Advances in Stroke 2005 |
From the Max-Planck-Institut für Neurologische Forschung and Department of Neurology der Universitat zu Köln (W.-D.H.), and the University of Western Ontario and St Josephs Health Care, London (R.T.)
Correspondence to Wolf-Dieter Heiss, der Universitat zu Köln Joseph-Stelzmann-Str. 9, D-50931 Köln, Germany.
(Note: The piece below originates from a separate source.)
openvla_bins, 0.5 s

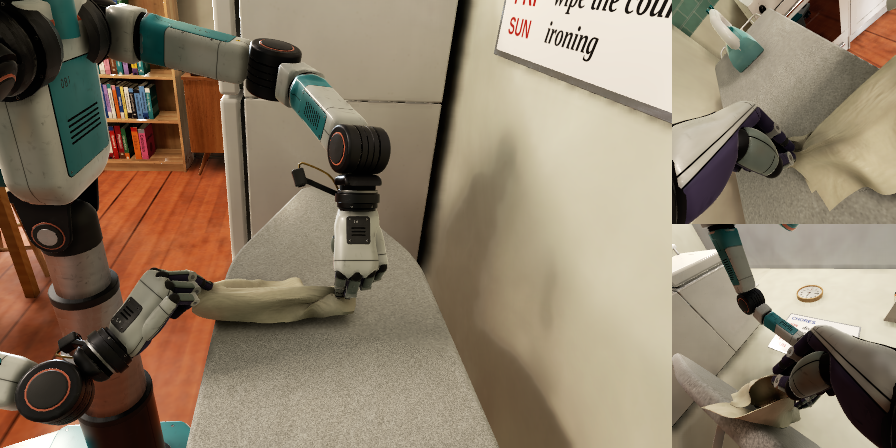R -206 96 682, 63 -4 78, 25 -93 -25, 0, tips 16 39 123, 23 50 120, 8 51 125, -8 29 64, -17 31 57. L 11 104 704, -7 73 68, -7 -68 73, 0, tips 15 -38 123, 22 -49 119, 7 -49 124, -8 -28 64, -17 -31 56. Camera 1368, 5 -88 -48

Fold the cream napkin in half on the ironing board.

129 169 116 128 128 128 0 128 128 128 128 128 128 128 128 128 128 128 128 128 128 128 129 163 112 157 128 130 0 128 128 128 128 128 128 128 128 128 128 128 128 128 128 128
E-mail wdh@nf.mpg.de
Key Words: brain recovery rehabilitation
An extract of the first 250 words of the full text is provided, because this article has no abstract. |
Rehabilitation after a stroke is undergoing a renaissance of sorts, with growing evidence of rehabilitations impact extending from cortical reorganization to its effect on health-related quality of life.
Functional Neuroimaging
Functional recovery after focal brain lesions is dependent on the adaptive plasticity of the cerebral cortex and of the nonaffected elements of the functional network.1 For the motor system, it has been convincingly demonstrated that after cortical injury the adjacent spared cortical tissue as well as more remote cortical areas are altered resulting in a functionally modified network.24 Small lesions in the somatosensory cortex lead to changes of excitability attributable to down-regulation of GABAA-receptors and up-regulation of NMDA-receptors5 in remote brain areas, and these changes in both excitatory and inhibitory neurotransmission may be part of an adaptive process involved in functional reorganization.6 As a consequence, newly learned movements after focal cortical injury are represented over larger cortical territories,3,4,7,8 an effect which is dependent on the intensity of rehabilitative training.9 Along with these changes in excitatory and inhibitory neurotransmitter systems, widespread structural changes with dendritic sprouting and synapse formation take place in spared regions of the damaged hemisphere, but also in the sensorimotor cortex of the hemisphere contralateral to the injury.10,11 One could speculate that the change in excitability in adjacent and contralateral homotopic regions of a cortical lesion is a consequence of reduced collateral and transcallosal inhibition.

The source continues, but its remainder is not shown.